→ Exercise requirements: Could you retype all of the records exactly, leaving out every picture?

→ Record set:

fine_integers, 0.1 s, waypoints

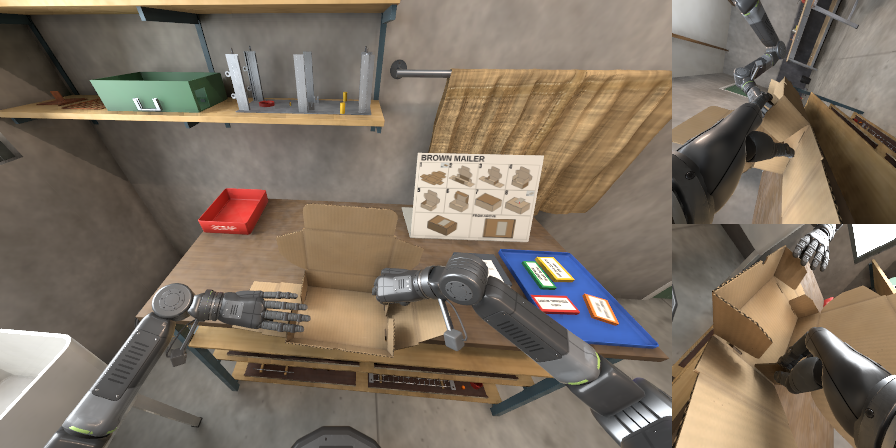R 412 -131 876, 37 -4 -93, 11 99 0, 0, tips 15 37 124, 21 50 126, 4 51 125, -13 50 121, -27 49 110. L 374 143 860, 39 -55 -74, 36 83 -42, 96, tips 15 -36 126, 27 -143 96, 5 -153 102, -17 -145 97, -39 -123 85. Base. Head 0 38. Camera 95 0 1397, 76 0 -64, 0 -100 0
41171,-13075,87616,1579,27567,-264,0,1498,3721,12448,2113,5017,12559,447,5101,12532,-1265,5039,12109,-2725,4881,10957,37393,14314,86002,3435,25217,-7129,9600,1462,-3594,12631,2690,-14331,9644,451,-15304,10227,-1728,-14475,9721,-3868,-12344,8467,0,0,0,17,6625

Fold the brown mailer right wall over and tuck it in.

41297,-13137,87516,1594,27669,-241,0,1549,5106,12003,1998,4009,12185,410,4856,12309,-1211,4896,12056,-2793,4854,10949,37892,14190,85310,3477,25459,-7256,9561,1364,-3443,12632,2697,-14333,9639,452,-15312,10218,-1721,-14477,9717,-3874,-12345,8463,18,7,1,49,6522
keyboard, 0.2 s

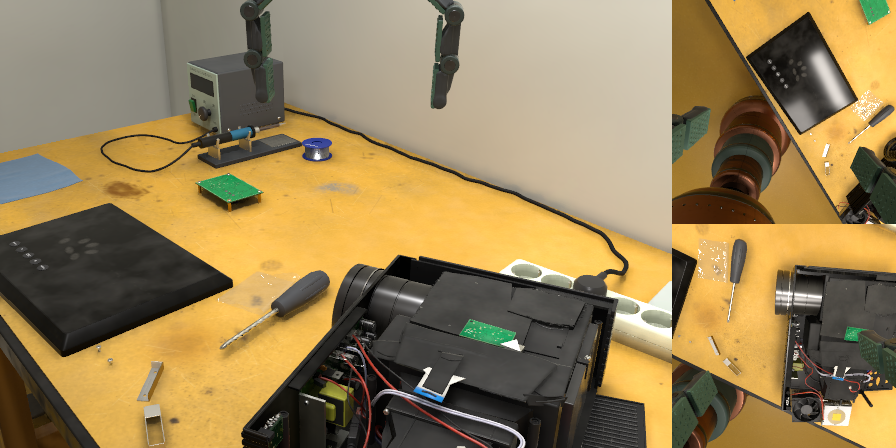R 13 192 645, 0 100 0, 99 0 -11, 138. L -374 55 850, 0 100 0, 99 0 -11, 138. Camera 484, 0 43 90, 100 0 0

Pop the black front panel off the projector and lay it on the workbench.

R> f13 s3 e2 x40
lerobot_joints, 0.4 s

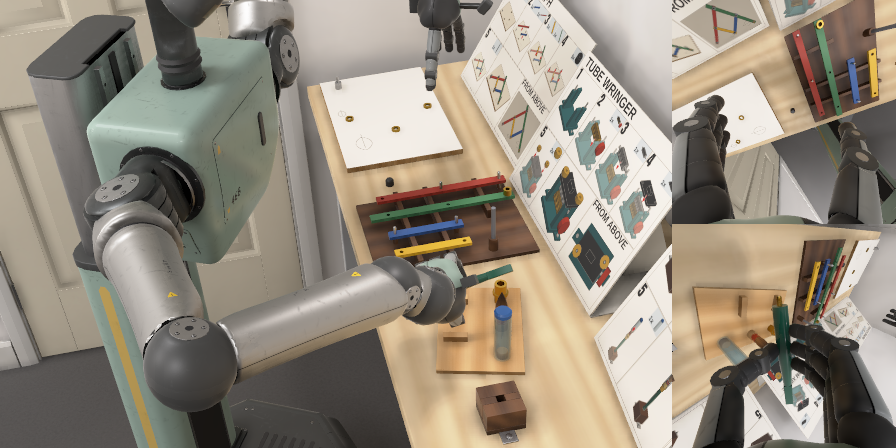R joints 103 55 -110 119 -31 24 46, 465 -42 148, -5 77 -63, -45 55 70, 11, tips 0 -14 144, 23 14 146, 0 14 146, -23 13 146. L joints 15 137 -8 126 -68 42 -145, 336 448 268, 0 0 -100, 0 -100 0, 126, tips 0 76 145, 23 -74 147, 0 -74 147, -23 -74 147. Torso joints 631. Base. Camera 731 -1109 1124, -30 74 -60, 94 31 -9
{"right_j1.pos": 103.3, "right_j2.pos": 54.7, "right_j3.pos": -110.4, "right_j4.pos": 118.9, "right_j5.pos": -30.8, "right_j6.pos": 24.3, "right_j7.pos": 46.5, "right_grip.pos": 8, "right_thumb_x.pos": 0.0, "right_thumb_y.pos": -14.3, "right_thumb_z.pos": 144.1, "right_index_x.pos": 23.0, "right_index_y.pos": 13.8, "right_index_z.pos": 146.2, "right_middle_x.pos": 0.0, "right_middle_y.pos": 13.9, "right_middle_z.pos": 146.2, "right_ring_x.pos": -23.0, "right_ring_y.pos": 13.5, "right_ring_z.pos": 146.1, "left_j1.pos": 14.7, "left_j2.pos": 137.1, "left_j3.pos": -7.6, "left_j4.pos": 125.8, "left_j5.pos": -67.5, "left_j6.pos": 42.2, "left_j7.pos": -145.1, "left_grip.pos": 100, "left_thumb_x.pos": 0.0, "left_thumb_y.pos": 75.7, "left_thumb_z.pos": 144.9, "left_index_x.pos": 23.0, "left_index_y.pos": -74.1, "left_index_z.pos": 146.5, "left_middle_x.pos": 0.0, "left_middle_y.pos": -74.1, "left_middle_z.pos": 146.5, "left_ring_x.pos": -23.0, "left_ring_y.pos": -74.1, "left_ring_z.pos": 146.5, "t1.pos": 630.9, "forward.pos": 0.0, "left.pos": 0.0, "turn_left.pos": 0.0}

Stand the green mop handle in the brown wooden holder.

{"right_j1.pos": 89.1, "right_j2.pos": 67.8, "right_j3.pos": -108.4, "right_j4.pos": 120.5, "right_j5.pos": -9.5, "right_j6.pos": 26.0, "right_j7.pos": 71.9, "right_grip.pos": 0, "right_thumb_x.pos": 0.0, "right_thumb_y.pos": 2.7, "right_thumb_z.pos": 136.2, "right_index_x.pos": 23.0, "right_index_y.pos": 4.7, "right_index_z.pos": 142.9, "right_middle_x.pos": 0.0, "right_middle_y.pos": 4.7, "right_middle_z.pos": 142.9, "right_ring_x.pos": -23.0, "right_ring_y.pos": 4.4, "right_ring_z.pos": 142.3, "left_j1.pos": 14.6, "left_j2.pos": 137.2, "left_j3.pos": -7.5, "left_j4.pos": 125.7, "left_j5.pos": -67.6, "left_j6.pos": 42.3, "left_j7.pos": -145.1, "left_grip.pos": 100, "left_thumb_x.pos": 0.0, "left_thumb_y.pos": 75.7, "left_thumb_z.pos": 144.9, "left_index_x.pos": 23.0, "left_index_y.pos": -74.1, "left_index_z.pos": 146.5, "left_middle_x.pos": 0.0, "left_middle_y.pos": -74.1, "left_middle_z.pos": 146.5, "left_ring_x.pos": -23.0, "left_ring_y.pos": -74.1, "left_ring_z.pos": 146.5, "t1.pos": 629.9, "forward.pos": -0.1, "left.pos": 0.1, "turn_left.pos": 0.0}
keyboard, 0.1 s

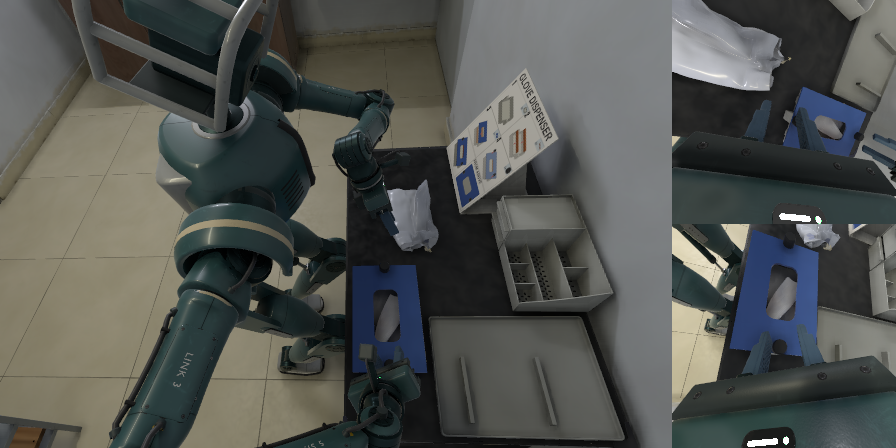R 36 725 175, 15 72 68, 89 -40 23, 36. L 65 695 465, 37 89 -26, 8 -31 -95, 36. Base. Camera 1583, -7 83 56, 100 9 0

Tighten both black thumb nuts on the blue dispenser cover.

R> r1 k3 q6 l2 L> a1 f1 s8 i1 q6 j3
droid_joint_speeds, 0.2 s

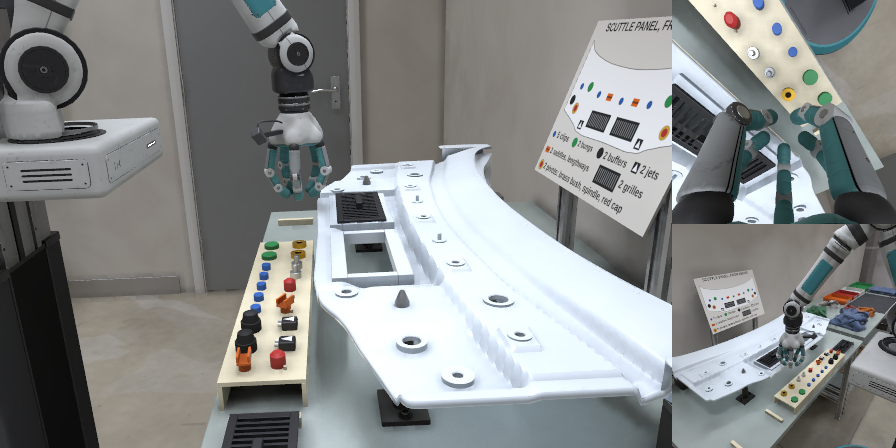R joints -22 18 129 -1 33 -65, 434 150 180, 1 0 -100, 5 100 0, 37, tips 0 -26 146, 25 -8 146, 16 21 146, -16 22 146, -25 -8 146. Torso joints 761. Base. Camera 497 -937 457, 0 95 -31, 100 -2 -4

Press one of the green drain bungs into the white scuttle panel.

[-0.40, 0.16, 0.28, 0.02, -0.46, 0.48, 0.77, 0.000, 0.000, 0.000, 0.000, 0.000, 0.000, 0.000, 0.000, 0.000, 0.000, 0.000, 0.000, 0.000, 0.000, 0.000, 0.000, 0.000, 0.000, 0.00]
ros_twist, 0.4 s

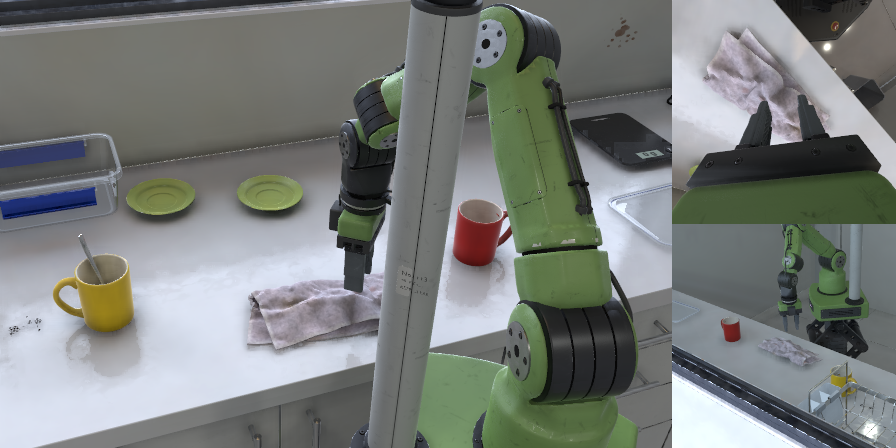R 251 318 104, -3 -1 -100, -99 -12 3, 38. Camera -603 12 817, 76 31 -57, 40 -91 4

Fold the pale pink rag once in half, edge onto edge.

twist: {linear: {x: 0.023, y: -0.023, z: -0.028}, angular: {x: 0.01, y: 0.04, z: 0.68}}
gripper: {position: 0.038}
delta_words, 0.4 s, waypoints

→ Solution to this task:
fine_integers, 0.1 s, waypoints

R 412 -131 876, 37 -4 -93, 11 99 0, 0, tips 15 37 124, 21 50 126, 4 51 125, -13 50 121, -27 49 110. L 374 143 860, 39 -55 -74, 36 83 -42, 96, tips 15 -36 126, 27 -143 96, 5 -153 102, -17 -145 97, -39 -123 85. Base. Head 0 38. Camera 95 0 1397, 76 0 -64, 0 -100 0
41171,-13075,87616,1579,27567,-264,0,1498,3721,12448,2113,5017,12559,447,5101,12532,-1265,5039,12109,-2725,4881,10957,37393,14314,86002,3435,25217,-7129,9600,1462,-3594,12631,2690,-14331,9644,451,-15304,10227,-1728,-14475,9721,-3868,-12344,8467,0,0,0,17,6625

Fold the brown mailer right wall over and tuck it in.

41297,-13137,87516,1594,27669,-241,0,1549,5106,12003,1998,4009,12185,410,4856,12309,-1211,4896,12056,-2793,4854,10949,37892,14190,85310,3477,25459,-7256,9561,1364,-3443,12632,2697,-14333,9639,452,-15312,10218,-1721,-14477,9717,-3874,-12345,8463,18,7,1,49,6522
keyboard, 0.2 s

R 13 192 645, 0 100 0, 99 0 -11, 138. L -374 55 850, 0 100 0, 99 0 -11, 138. Camera 484, 0 43 90, 100 0 0

Pop the black front panel off the projector and lay it on the workbench.

R> f13 s3 e2 x40
lerobot_joints, 0.4 s

R joints 103 55 -110 119 -31 24 46, 465 -42 148, -5 77 -63, -45 55 70, 11, tips 0 -14 144, 23 14 146, 0 14 146, -23 13 146. L joints 15 137 -8 126 -68 42 -145, 336 448 268, 0 0 -100, 0 -100 0, 126, tips 0 76 145, 23 -74 147, 0 -74 147, -23 -74 147. Torso joints 631. Base. Camera 731 -1109 1124, -30 74 -60, 94 31 -9
{"right_j1.pos": 103.3, "right_j2.pos": 54.7, "right_j3.pos": -110.4, "right_j4.pos": 118.9, "right_j5.pos": -30.8, "right_j6.pos": 24.3, "right_j7.pos": 46.5, "right_grip.pos": 8, "right_thumb_x.pos": 0.0, "right_thumb_y.pos": -14.3, "right_thumb_z.pos": 144.1, "right_index_x.pos": 23.0, "right_index_y.pos": 13.8, "right_index_z.pos": 146.2, "right_middle_x.pos": 0.0, "right_middle_y.pos": 13.9, "right_middle_z.pos": 146.2, "right_ring_x.pos": -23.0, "right_ring_y.pos": 13.5, "right_ring_z.pos": 146.1, "left_j1.pos": 14.7, "left_j2.pos": 137.1, "left_j3.pos": -7.6, "left_j4.pos": 125.8, "left_j5.pos": -67.5, "left_j6.pos": 42.2, "left_j7.pos": -145.1, "left_grip.pos": 100, "left_thumb_x.pos": 0.0, "left_thumb_y.pos": 75.7, "left_thumb_z.pos": 144.9, "left_index_x.pos": 23.0, "left_index_y.pos": -74.1, "left_index_z.pos": 146.5, "left_middle_x.pos": 0.0, "left_middle_y.pos": -74.1, "left_middle_z.pos": 146.5, "left_ring_x.pos": -23.0, "left_ring_y.pos": -74.1, "left_ring_z.pos": 146.5, "t1.pos": 630.9, "forward.pos": 0.0, "left.pos": 0.0, "turn_left.pos": 0.0}

Stand the green mop handle in the brown wooden holder.

{"right_j1.pos": 89.1, "right_j2.pos": 67.8, "right_j3.pos": -108.4, "right_j4.pos": 120.5, "right_j5.pos": -9.5, "right_j6.pos": 26.0, "right_j7.pos": 71.9, "right_grip.pos": 0, "right_thumb_x.pos": 0.0, "right_thumb_y.pos": 2.7, "right_thumb_z.pos": 136.2, "right_index_x.pos": 23.0, "right_index_y.pos": 4.7, "right_index_z.pos": 142.9, "right_middle_x.pos": 0.0, "right_middle_y.pos": 4.7, "right_middle_z.pos": 142.9, "right_ring_x.pos": -23.0, "right_ring_y.pos": 4.4, "right_ring_z.pos": 142.3, "left_j1.pos": 14.6, "left_j2.pos": 137.2, "left_j3.pos": -7.5, "left_j4.pos": 125.7, "left_j5.pos": -67.6, "left_j6.pos": 42.3, "left_j7.pos": -145.1, "left_grip.pos": 100, "left_thumb_x.pos": 0.0, "left_thumb_y.pos": 75.7, "left_thumb_z.pos": 144.9, "left_index_x.pos": 23.0, "left_index_y.pos": -74.1, "left_index_z.pos": 146.5, "left_middle_x.pos": 0.0, "left_middle_y.pos": -74.1, "left_middle_z.pos": 146.5, "left_ring_x.pos": -23.0, "left_ring_y.pos": -74.1, "left_ring_z.pos": 146.5, "t1.pos": 629.9, "forward.pos": -0.1, "left.pos": 0.1, "turn_left.pos": 0.0}
keyboard, 0.1 s

R 36 725 175, 15 72 68, 89 -40 23, 36. L 65 695 465, 37 89 -26, 8 -31 -95, 36. Base. Camera 1583, -7 83 56, 100 9 0

Tighten both black thumb nuts on the blue dispenser cover.

R> r1 k3 q6 l2 L> a1 f1 s8 i1 q6 j3
droid_joint_speeds, 0.2 s

R joints -22 18 129 -1 33 -65, 434 150 180, 1 0 -100, 5 100 0, 37, tips 0 -26 146, 25 -8 146, 16 21 146, -16 22 146, -25 -8 146. Torso joints 761. Base. Camera 497 -937 457, 0 95 -31, 100 -2 -4

Press one of the green drain bungs into the white scuttle panel.

[-0.40, 0.16, 0.28, 0.02, -0.46, 0.48, 0.77, 0.000, 0.000, 0.000, 0.000, 0.000, 0.000, 0.000, 0.000, 0.000, 0.000, 0.000, 0.000, 0.000, 0.000, 0.000, 0.000, 0.000, 0.000, 0.00]
ros_twist, 0.4 s

R 251 318 104, -3 -1 -100, -99 -12 3, 38. Camera -603 12 817, 76 31 -57, 40 -91 4

Fold the pale pink rag once in half, edge onto edge.

twist: {linear: {x: 0.023, y: -0.023, z: -0.028}, angular: {x: 0.01, y: 0.04, z: 0.68}}
gripper: {position: 0.038}
delta_words, 0.4 s, waypoints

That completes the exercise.